BANGKAPOS.COM - Pasien terpapar virus Corona yang masih muda dan sehat juga rentan kena penyakit komplikasi.
Studi terbaru di Inggris menyebutkan, setengah pasien Covid-19 di rumah sakit setidaknya menderita satu komplikasi.
Media Singapura The Straits Times menulis, studi di 302 rumah sakit di Inggris mendapatkan hasil tersebut.
Hasil itu baru saja diterbitkan dalam jurnal medis di Inggris, The Lancet.
Kesehatan jangka panjang pasien Covid-19 juga terancam seperti gagal ginjal.
Penelitian melibatkan lebih dari 73.000 pasien berusia 19 tahun ke atas, menemukan bahwa komplikasi semacam itu terjadi pada
mereka yang masih muda dan sehat.
Itu baru saja diterbitkan dalam jurnal medis terkenal Inggris, The Lancet.
Artikel itu mengatakan "Banyak komplikasi yang diidentifikasi kemungkinan memiliki efek jangka panjang yang penting.

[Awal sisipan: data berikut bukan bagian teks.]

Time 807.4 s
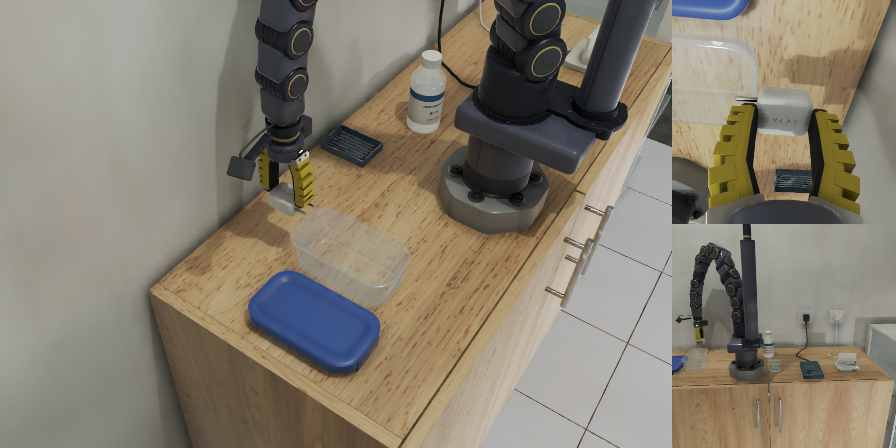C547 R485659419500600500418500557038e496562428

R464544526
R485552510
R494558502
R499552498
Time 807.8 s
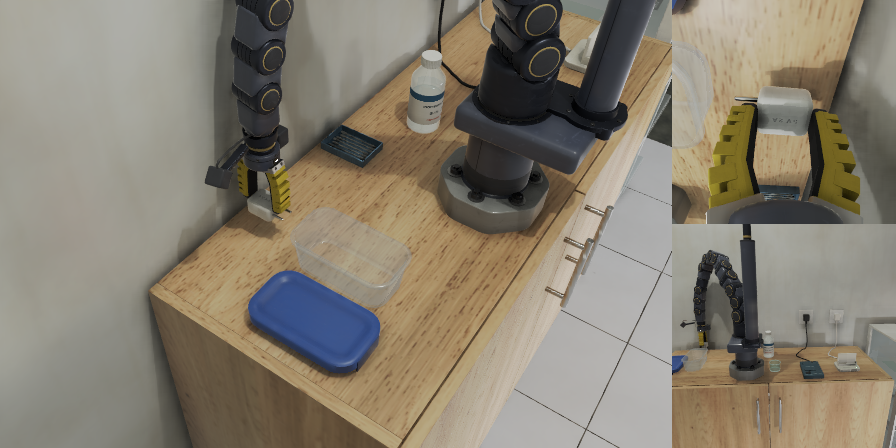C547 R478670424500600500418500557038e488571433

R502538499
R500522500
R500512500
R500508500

Sistem perawatan kesehatan dan pembuat kebijakan harus bersiap untuk peningkatan morbiditas populasi yang timbul dari Covid-
19 dan komplikasi selanjutnya."
Komplikasi yang paling umum adalah cedera ginjal akut, yang menurut penulis "dikenal terkait dengan peningkatan bahaya
kematian jangka panjang, kebutuhan untuk dialisis, dan peningkatan kejadian kardiovaskular".
Cedera seperti itu dua kali lebih mungkin terjadi pada pasien yang sudah menderita penyakit ginjal kronis.
Mempengaruhi 40 persen dari mereka, dibandingkan dengan 22 persen pasien tanpa masalah ginjal sebelumnya.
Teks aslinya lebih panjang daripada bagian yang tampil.